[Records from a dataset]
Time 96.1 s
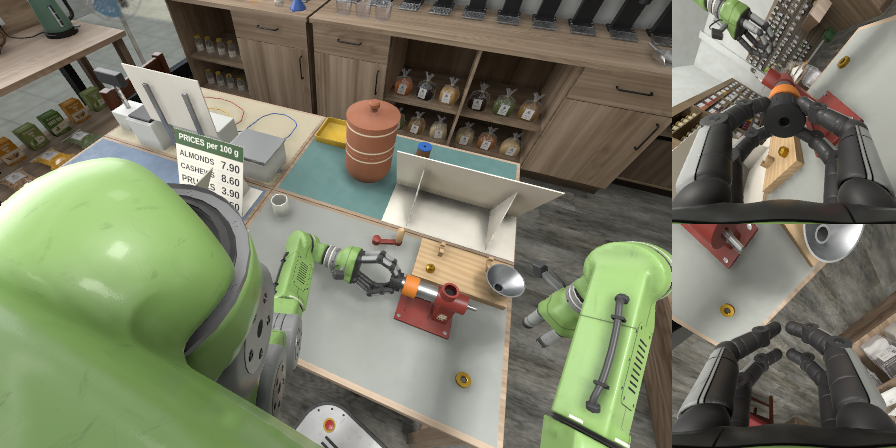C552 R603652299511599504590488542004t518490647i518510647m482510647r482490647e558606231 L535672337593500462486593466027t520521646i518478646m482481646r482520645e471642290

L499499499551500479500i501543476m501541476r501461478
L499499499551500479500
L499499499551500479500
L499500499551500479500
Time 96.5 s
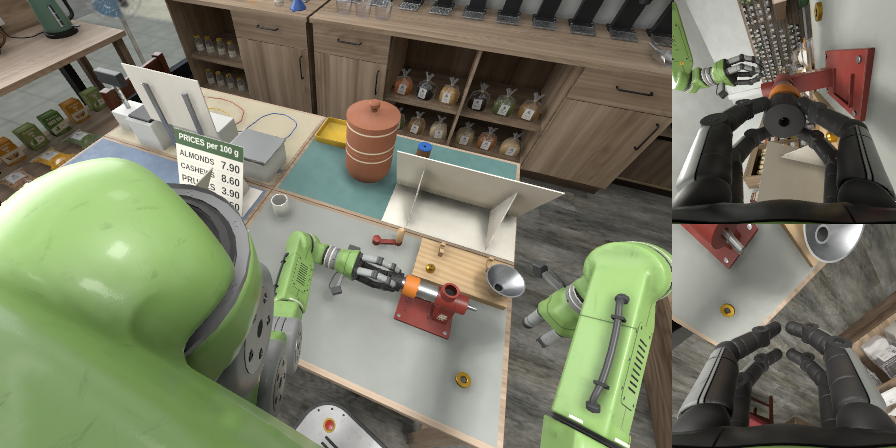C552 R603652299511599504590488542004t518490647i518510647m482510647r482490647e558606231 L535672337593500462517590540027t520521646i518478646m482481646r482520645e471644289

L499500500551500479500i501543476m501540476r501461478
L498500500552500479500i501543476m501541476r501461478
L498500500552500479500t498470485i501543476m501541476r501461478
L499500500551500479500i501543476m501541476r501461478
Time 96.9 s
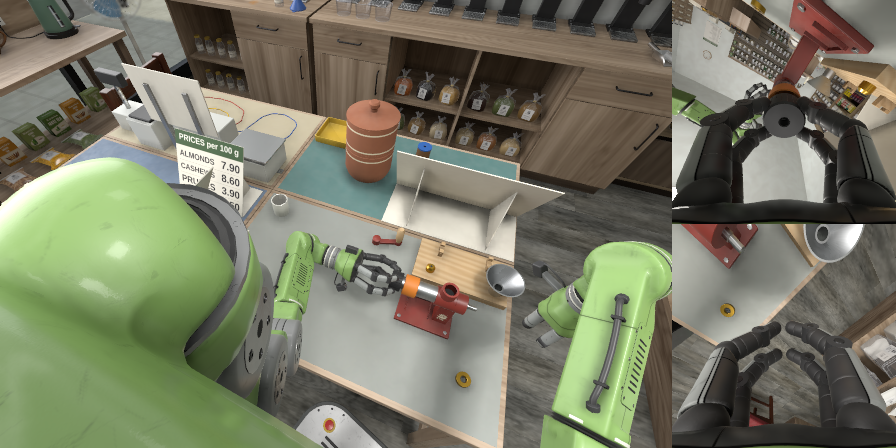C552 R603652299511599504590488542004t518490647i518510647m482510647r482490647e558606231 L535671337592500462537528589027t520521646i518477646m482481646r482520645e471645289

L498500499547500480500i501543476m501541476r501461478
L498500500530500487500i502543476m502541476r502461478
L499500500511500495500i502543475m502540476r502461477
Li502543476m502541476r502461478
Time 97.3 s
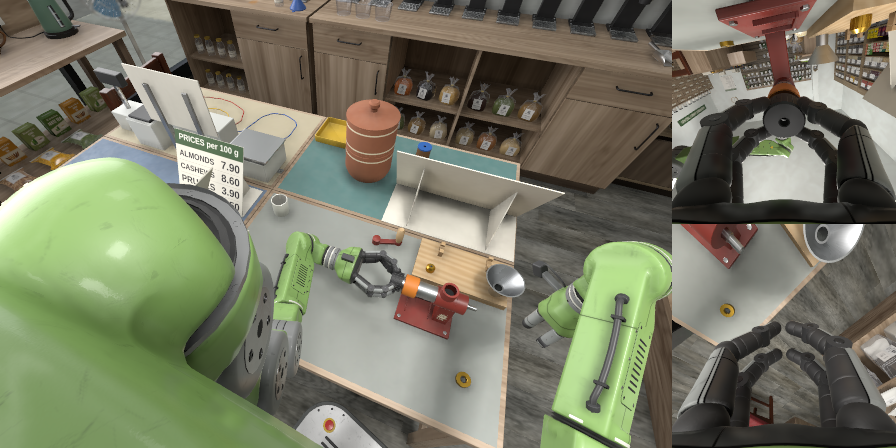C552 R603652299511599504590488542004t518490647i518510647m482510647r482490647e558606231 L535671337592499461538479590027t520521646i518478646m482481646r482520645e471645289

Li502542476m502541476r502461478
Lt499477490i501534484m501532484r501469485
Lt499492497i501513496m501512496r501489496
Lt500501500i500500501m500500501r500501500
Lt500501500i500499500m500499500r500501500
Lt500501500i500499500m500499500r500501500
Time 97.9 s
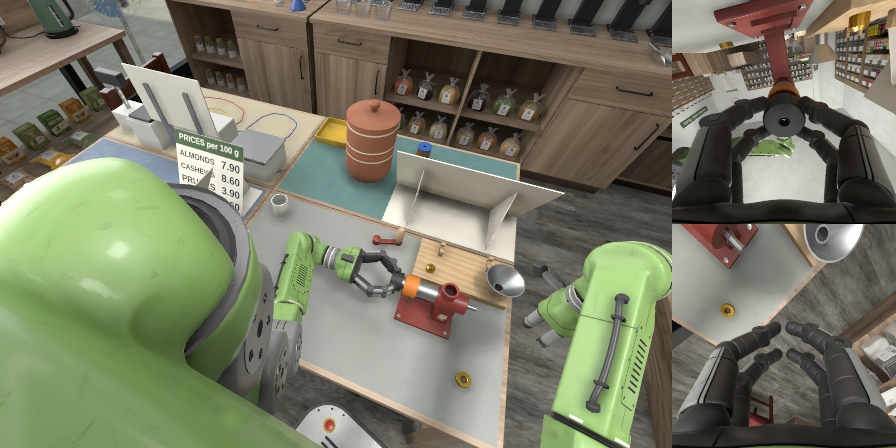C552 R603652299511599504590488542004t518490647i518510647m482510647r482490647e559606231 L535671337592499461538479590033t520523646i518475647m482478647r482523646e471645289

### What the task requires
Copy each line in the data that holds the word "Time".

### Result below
Time 96.1 s
Time 96.5 s
Time 96.9 s
Time 97.3 s
Time 97.9 s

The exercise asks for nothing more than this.